You might remember the days, or heard the urban legends, when someone worked at the same company for fifty years, received their gold watch, and walked into the sunset. Hold on tight, be patient, and keep climbing—we've all been told this will pay off some day.


If you pay your dues and stay with our company long enough, you will move up the ladder. - Ancient inscription on an employee orientation letter

Today, with the flattening of organizations, the career ladder has been replaced by a career lattice—where advancement isn’t only about vertical movement. Success is also about horizontal opportunities that provide new experiences and expand skills.

Careers today don’t follow nice tidy paths. They zig and zag in response to the doors that open and opportunities that are seized. This makes some people seasick, but it’s the new reality.

My career is a case in point: currently in my fifth career, aspiring engineer, became a corporate banker, moved into leadership development, and became a solopreneur, then an entrepreneur with a growing team, and now an author and professional speaker.

Josh Bersin founder of Bersin by Deloitte recently told me, “I think there’s basically a redefinition of what business is, and it isn’t just a hierarchical company. It’s a network. This is having profound implications on how we manage people, people’s careers, and how we develop people, or manage performance. Traditional management stuff is getting questioned because it doesn’t serve you as well in this new world.“

Think about it. A hamster wheel is simply a ladder made into a circle. It’s designed for running in place.

The career lattice is indicative of how the corporate hierarchy is shifting. From defined “hard-line reporting” and top-down structure to one that is matrixed. You can be “hard lined” to one manager while “dotted lined” to another manager or team. We now work in a series of interconnected and interdependent networks.

When we pause to consider who our “bosses” are, most of us will identify an ever-extending and convoluted group that includes customers, colleagues, our immediate boss, our bosses’ boss , the regional leader, and the functional leader.

Learning to manage what may become competing perspectives and opinions will differentiate the high performer of the future. To future-proof your career you need to be connected at multiple levels, to multiple people, and actively cultivate those connections.

Relationship with Employers

The twentieth-century expectation of work was this: we provide our skills, mental and physical, to one employer in return for getting paid at a regular and predictable cadence. This forms the basis for what was described as the “psychological contract,” the implicit expectations which employers had of their employees—and vice versa. Work hard and the company would provide pay and benefits for a lifetime.

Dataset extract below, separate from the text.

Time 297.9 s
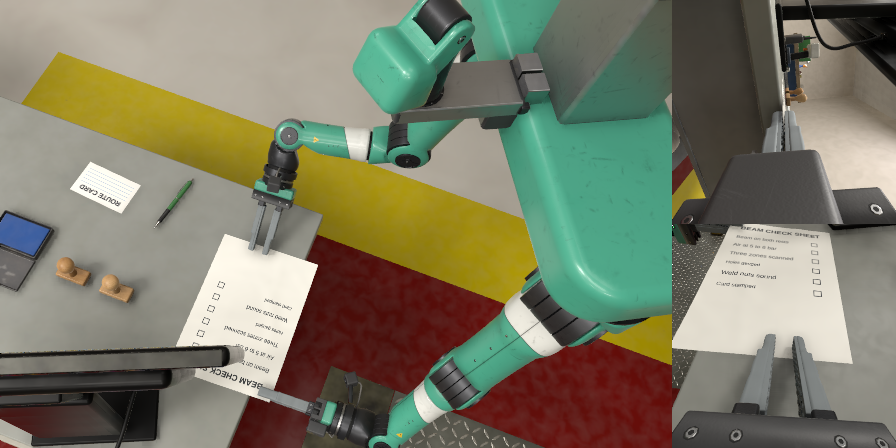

The idea of an employer taking care of its employees from Day One through retirement might seem too good to be true, and it’s certainly too good to be true now. The rules of the employer-employee contract, whether implicit or explicit, are being rewritten.

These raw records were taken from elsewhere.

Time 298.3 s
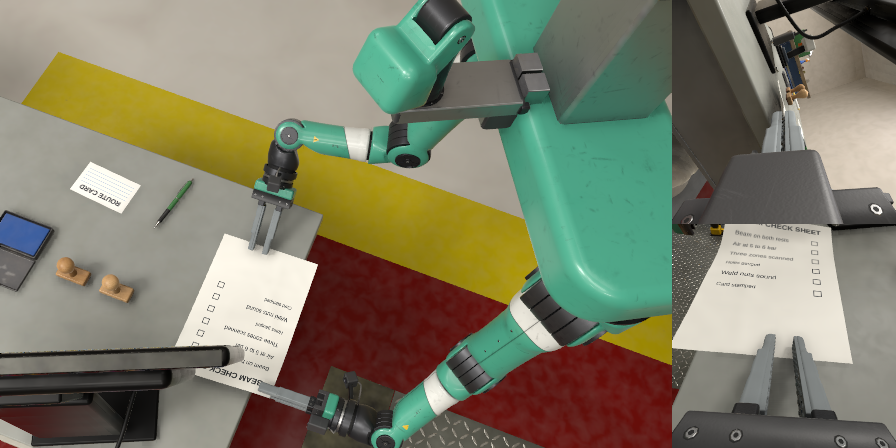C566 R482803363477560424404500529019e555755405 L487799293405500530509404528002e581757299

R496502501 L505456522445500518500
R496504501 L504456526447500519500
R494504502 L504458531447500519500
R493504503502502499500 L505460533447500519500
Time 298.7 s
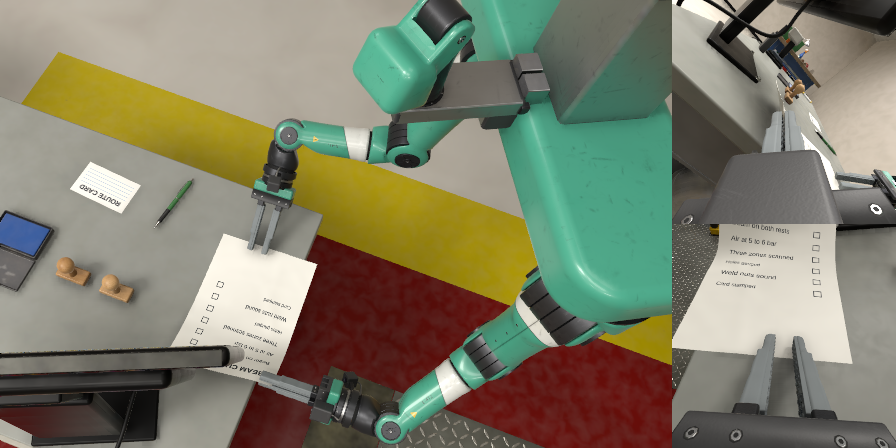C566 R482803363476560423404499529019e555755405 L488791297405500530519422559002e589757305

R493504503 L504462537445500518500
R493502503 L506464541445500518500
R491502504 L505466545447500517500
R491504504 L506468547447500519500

The rules of the employer-employee contract, whether implicit or explicit, are being rewritten.

The question is, are you managing your career accordingly? Are you stuck on the ladder, or enjoying the lattice?

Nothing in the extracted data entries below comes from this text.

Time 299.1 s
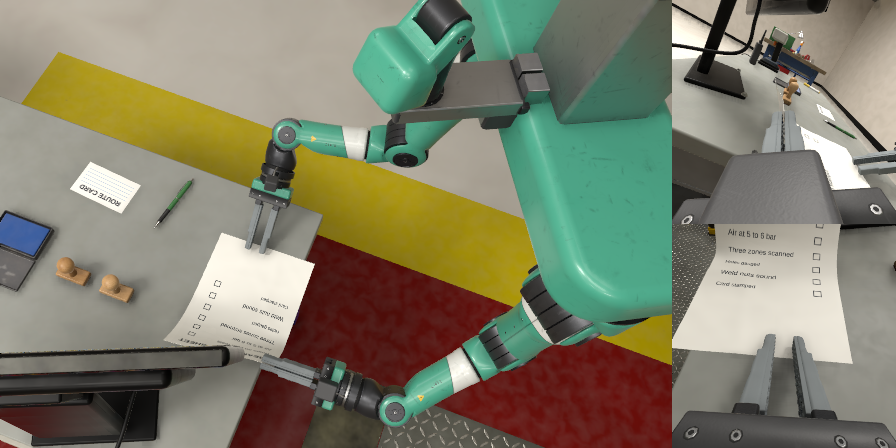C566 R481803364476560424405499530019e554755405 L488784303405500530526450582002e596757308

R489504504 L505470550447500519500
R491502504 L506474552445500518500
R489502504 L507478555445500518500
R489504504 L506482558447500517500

As a manager, are you dealing with the new reality of employees who expect to climb a lattice—and jump when opportunity knocks?

In the modern world, working for several employers in part-time and contract work will continue to increase. Company pension schemes are becoming less common, with individual retirement account or stakeholder pensions becoming the responsibility of each individual.

Loyalties are shifting from the company or the team, and to the manager one works with. The quality of the working relationship with boss and colleagues, or the lack of it, is a key driver for staying with, or leaving, an employer. The Kelly Global Workforce Index 2013 surveyed 120,000 respondents from thirty-one countries across the globe. Of these, sixty-three percent of the participants stated that the quality of the relationship with their direct manager impacted their level of satisfaction with their job.

The psychological contract is no more. Welcome to the social contract.

Relationships matter, and the quality of our working relationships matter even more. Our willingness to tolerate toxic behaviors —the team member who takes credit for our work, the boss who yells, or being excluded from team meetings—is diminishing. Our options to seek opportunities elsewhere are endless. When people move to a new job, it’s not just about the money being offered, it’s also about the quality of the team experience.

Globalization is changing the nature of work. No longer are individual employees competing in a local market for the next opportunity, instead we are all part of the Global Talent Pool. When it comes to finding new sources of talent it seems that 21st Century companies are destined to play a never-ending game of global whack-a-mole. As fast as a new talent hotspot pops up, whether it’s a city or a country, other companies quickly follow—the market is saturated – and the game moves to the next talent hotspot.

The internet means we are now competing with an unseen colleague who may be thousands of miles, and many time zones, away. When you’re sleeping, they’re working.

Dan Pink, bestselling author of books on the changing world of work, observes “talented people need organizations less than organizations need talented people.”

The future of work is less of a chore or a place we have to go to. Instead, work becomes something we choose to do, because we want to.

As a manager, are you ready to move your company into the lattice?